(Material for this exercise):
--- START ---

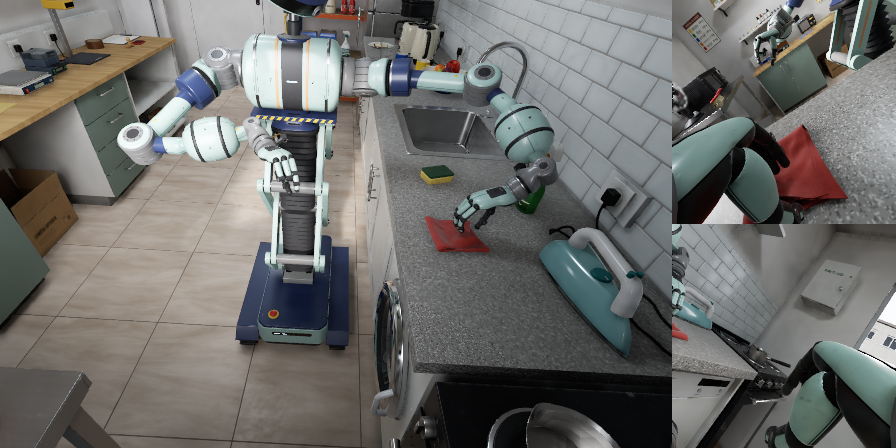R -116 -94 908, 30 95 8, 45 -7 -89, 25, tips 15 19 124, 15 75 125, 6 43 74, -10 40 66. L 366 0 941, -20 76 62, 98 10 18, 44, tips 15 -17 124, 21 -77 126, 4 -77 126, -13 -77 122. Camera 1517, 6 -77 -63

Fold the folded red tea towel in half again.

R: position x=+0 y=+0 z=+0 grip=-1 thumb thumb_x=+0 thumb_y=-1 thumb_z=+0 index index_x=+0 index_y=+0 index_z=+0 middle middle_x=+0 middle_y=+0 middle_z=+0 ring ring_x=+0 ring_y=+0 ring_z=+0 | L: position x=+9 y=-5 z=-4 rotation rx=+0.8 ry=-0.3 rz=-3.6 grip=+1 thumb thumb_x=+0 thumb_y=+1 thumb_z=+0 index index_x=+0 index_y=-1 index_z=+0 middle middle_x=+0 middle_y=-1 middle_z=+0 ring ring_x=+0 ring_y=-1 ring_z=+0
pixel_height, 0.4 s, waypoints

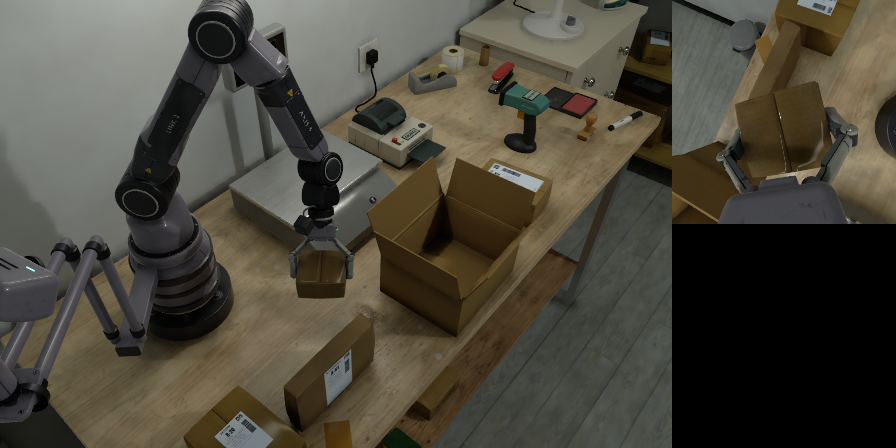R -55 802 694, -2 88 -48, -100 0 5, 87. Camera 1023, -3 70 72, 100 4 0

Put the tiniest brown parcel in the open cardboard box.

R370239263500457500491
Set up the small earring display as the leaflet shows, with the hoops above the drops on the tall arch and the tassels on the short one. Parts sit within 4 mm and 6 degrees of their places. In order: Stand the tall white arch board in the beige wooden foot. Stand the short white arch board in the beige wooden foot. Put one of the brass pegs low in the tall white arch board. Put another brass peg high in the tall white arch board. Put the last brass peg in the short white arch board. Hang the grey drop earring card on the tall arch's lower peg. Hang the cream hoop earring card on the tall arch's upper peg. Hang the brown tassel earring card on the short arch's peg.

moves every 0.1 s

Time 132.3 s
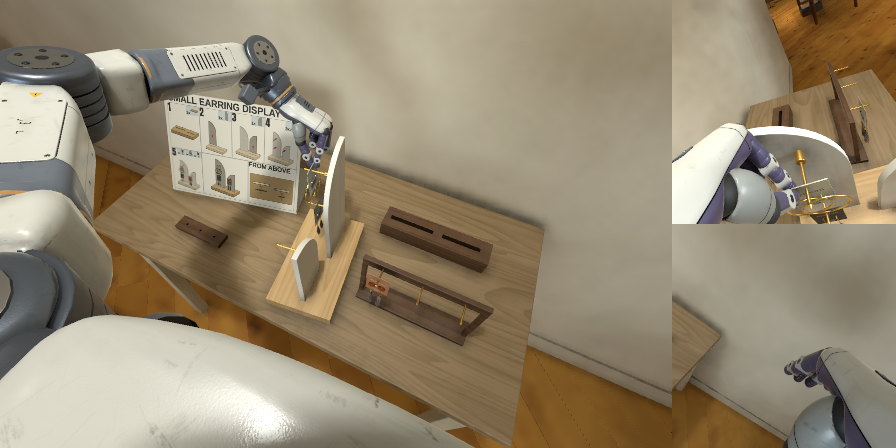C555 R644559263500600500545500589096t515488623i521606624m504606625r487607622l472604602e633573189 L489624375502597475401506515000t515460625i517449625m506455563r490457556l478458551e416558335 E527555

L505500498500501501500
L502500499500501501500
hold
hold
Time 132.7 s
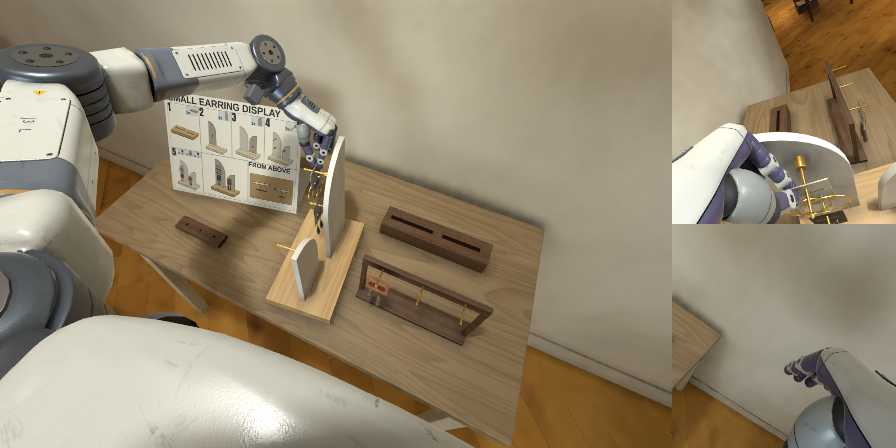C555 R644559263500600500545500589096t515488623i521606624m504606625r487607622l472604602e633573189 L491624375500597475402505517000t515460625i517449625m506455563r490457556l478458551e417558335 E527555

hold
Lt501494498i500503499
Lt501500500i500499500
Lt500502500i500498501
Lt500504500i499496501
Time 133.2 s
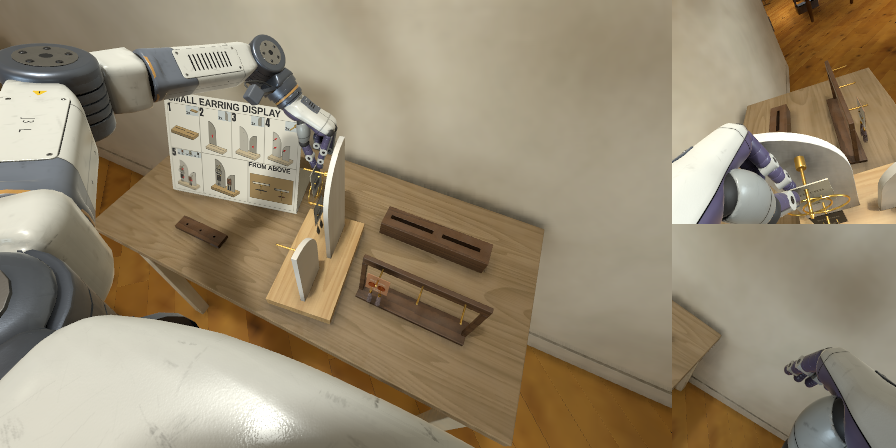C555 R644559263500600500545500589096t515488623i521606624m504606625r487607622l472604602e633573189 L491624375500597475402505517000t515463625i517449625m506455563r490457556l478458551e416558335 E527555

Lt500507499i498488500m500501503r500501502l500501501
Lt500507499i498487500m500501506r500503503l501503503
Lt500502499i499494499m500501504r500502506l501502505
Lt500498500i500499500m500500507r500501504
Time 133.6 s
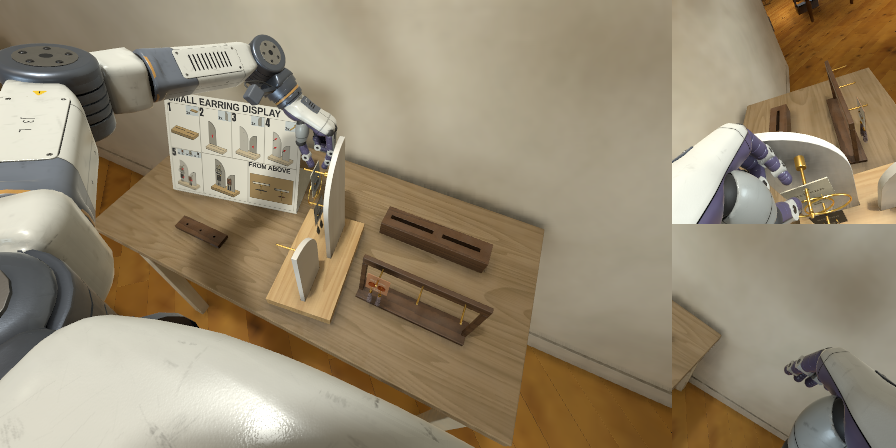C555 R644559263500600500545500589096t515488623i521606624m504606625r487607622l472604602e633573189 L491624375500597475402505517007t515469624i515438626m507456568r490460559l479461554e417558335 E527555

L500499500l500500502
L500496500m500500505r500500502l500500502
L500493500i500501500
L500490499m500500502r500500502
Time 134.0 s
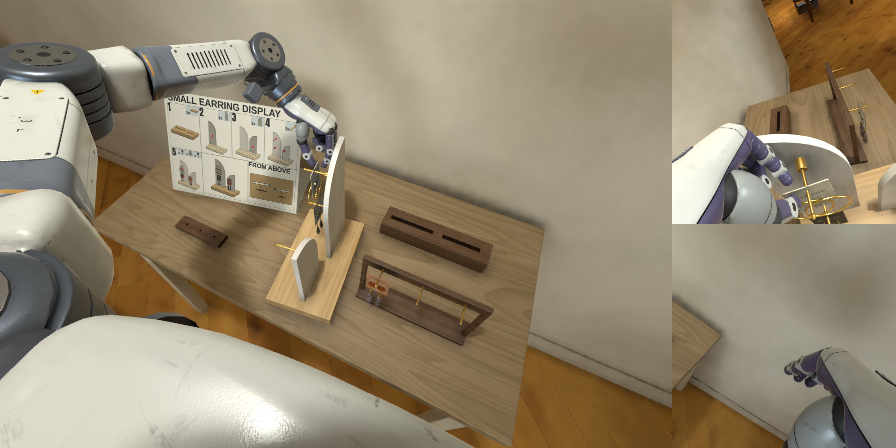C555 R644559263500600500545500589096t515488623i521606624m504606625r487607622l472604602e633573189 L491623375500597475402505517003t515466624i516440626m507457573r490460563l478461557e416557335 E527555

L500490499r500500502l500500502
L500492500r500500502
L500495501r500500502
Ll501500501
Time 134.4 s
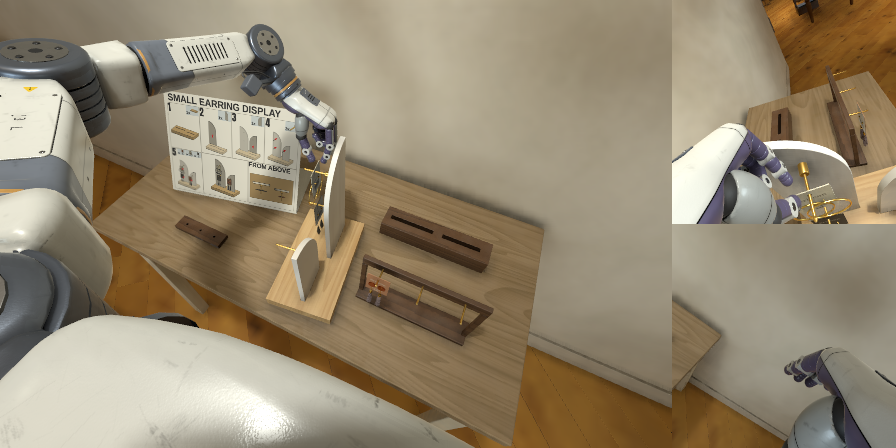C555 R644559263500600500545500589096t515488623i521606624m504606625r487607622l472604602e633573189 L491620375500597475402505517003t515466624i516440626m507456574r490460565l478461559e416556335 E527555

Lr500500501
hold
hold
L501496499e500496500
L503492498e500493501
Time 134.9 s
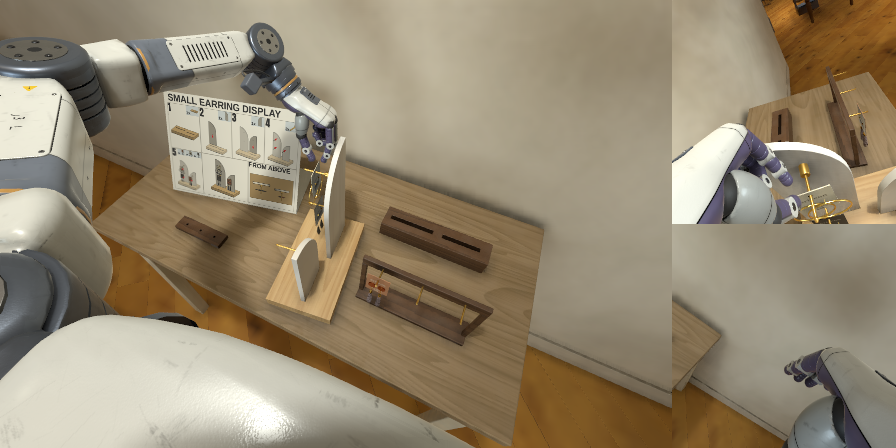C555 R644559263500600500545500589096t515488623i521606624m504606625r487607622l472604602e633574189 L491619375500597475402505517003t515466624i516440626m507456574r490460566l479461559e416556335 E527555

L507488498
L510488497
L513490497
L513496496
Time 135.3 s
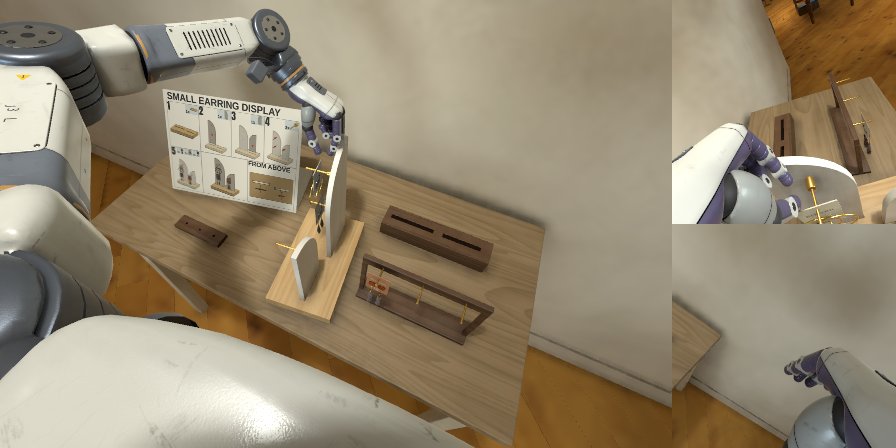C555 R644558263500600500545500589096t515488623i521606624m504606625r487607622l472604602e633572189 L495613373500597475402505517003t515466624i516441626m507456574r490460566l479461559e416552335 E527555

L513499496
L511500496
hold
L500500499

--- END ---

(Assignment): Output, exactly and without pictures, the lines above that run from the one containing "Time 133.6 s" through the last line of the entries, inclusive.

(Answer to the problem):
Time 133.6 s
C555 R644559263500600500545500589096t515488623i521606624m504606625r487607622l472604602e633573189 L491624375500597475402505517007t515469624i515438626m507456568r490460559l479461554e417558335 E527555

L500499500l500500502
L500496500m500500505r500500502l500500502
L500493500i500501500
L500490499m500500502r500500502
Time 134.0 s
C555 R644559263500600500545500589096t515488623i521606624m504606625r487607622l472604602e633573189 L491623375500597475402505517003t515466624i516440626m507457573r490460563l478461557e416557335 E527555

L500490499r500500502l500500502
L500492500r500500502
L500495501r500500502
Ll501500501
Time 134.4 s
C555 R644559263500600500545500589096t515488623i521606624m504606625r487607622l472604602e633573189 L491620375500597475402505517003t515466624i516440626m507456574r490460565l478461559e416556335 E527555

Lr500500501
hold
hold
L501496499e500496500
L503492498e500493501
Time 134.9 s
C555 R644559263500600500545500589096t515488623i521606624m504606625r487607622l472604602e633574189 L491619375500597475402505517003t515466624i516440626m507456574r490460566l479461559e416556335 E527555

L507488498
L510488497
L513490497
L513496496
Time 135.3 s
C555 R644558263500600500545500589096t515488623i521606624m504606625r487607622l472604602e633572189 L495613373500597475402505517003t515466624i516441626m507456574r490460566l479461559e416552335 E527555

L513499496
L511500496
hold
L500500499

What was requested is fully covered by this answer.